Combine a drawl (or accent, twang…) with a colloquialism (or down-home phrase) and it is undeniable that conversations of the South have a distinct flair.  This communication skill isn’t so much taught as absorbed as a child in the South. Much of that Southern-Speak I grew up with still comes easily to my tongue today, though I may get funny looks when I say them.  But in my defense, some Southern Sayings sound a whole lot like Scriptural principles from God’s Word.

~ “No, Sir” or “Yes, Ma’am”   (As in Yes, Ma’am, I would love some more biscuits and gravy.) 
This non-negotiable in southern etiquette is the appropriate response to just about anyone, and in particular, to those older than yourself. A principle of respect for your elders can also be found in Leviticus 19:32, which says, “Rise in the presence of the aged, show respect for the elderly…”  Now come on,  that is just nice!

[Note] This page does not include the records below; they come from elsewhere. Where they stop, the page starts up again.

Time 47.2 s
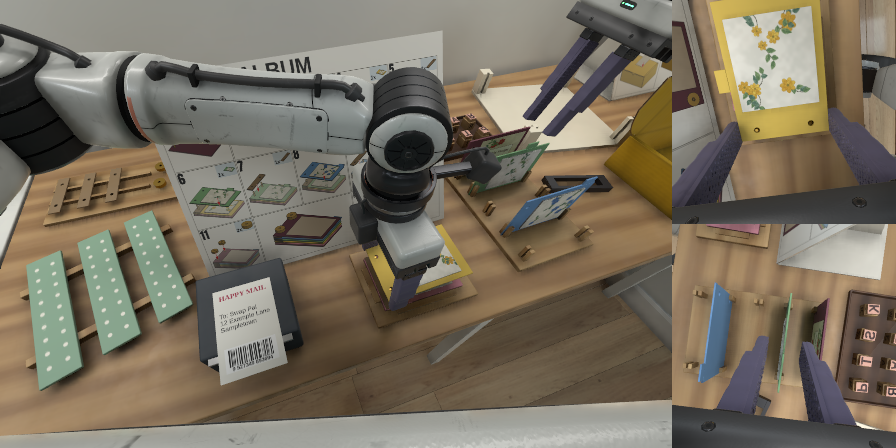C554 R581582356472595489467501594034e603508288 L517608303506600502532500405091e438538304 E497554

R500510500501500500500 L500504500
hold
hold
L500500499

~Oh, honey, bless your heart!   Down south, when we find we have to say something a bit harsh, adding a “bless your heart” can soften the sting.  (As in, Bless your heart, you really need to work on your anger issues/manners/eyebrows/etc….)   I am reminded that Scripture says  “speaking the truth in love” is the perfect way to communicate.  (Ephesians 4:15)   Unfortunately, this one gets abused, but when the heart is in the right place it all works out just fine.

~Sweetie, it is time to fish or cut bait.  This makes me think of the passage in James 1:22, “Do not merely listen to the word… Do what it says.”  Sometimes we need this kind of straight talk in our lives.  I know I do!

~Now don’t go off half-cocked.  Sounds a lot like Proverbs 14:8, “The wisdom of the prudent is to give thought to their ways…”  It is never a bad idea to take a moment and think before you speak or act and a good friend will remind us of that when we are in danger of going off half-cocked.

Southern etiquette is all about outward display of a pleasing attitude towards others, but God takes it deeper.  He wants my words and my thoughts to be pleasing in His sight.  My southern roots gave me a boost in the right direction with this concept of watching my mouth, and though I am still a work in progress when it comes to pleasing Him perfectly in this arena, He is more than patient with me.